I think the important distinction is whether all the threads end up using the same OpenMM Context object, or whether each one ends up using a different Context. Does that match what you see? You can verify whether they’re the same or different by printing out hash(context) for each one.

You can time everything happening inside the integrator step in the same way. Just inside the start of this loop add the line

double startTime = getCurrentTime();

And then here just before step = nextStep (not after!) add the lines

double endTime = getCurrentTime();
printf("step %d type %d time %g\n", step, stepType[step], endTime-startTime);

That will give you a time for executing every step of the integration algorithm. stepType will be one of the enumerated constants at https://github.com/openmm/openmm/blob/f477b106fc946c4cb3b4ae7d61da43889e568c9e/openmmapi/include/openmm/CustomIntegrator.h#L344-L381. You can also time the final section of the method where it calls recordChangedParameters() and reorderAtoms() to be thorough.

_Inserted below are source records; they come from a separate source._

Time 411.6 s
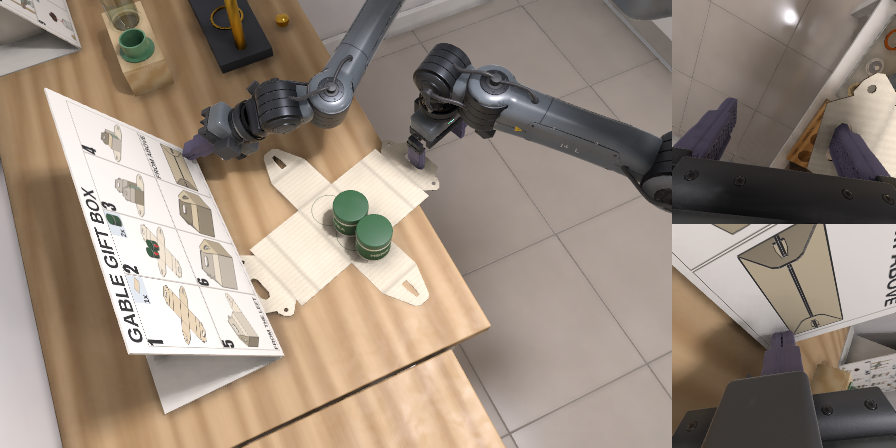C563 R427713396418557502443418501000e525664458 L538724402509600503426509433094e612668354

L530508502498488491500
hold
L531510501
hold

@ijpulidos : Is there a way to measure how long is spent in the reorderAtoms() step, and how many times it is called, without recompiling? Are you able to profile using the nightly OpenMM builds which have debug symbols built in?

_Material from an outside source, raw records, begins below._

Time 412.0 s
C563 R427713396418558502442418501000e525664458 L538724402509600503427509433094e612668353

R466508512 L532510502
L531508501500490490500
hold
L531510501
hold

Here’s what I’ve found so far:

  • This detailed description of inspecting and controlling your GPU settings on linux is useful, but seems limited in what can be done with GTX cards compared to Tesla cards (e.g. V100)
  • Tesla cards also support fancy datacenter GPU manager software, but GTX cards appear not to
  • There are some driver settings for GPU boosting that may be relevant, but I’m not sure if they work on the GTX cards
  • This post shows some ideas on how to increase the memory clock speed
  • This thread discusses the issues of being locked into P2 in more detail
  • This thread specifically talks about being locked into P2 in compute mode on GTX 1080 Tis
  • This thread presents an intriguing solution that uses a driver setting that appears to be totally undocumented (modprobe nvidia NVreg_RegistryDwords="RMForcePstate=0") to force into P0:
rmmod nvidia; modprobe nvidia NVreg_RegistryDwords="RMForcePstate=0"; nvidia-smi -pm 1; sleep 30; nvidia-smi 

Edit: It appears that this is described as an option for the windows-only nvidiaInspector, but the above presents a way to do this in linux.

  • This post talks more about power mizer settings and how to disable it.

Cool thanks - I’ll look into

  • power usage
  • node name
  • driver version
  • GPU type
  • Power State

Hopefully there is some more output in /data/chodera/brucemah/relative_paper/amber_starting/off100/thrombin/test/SLOWER1to10 for you to see in the AM!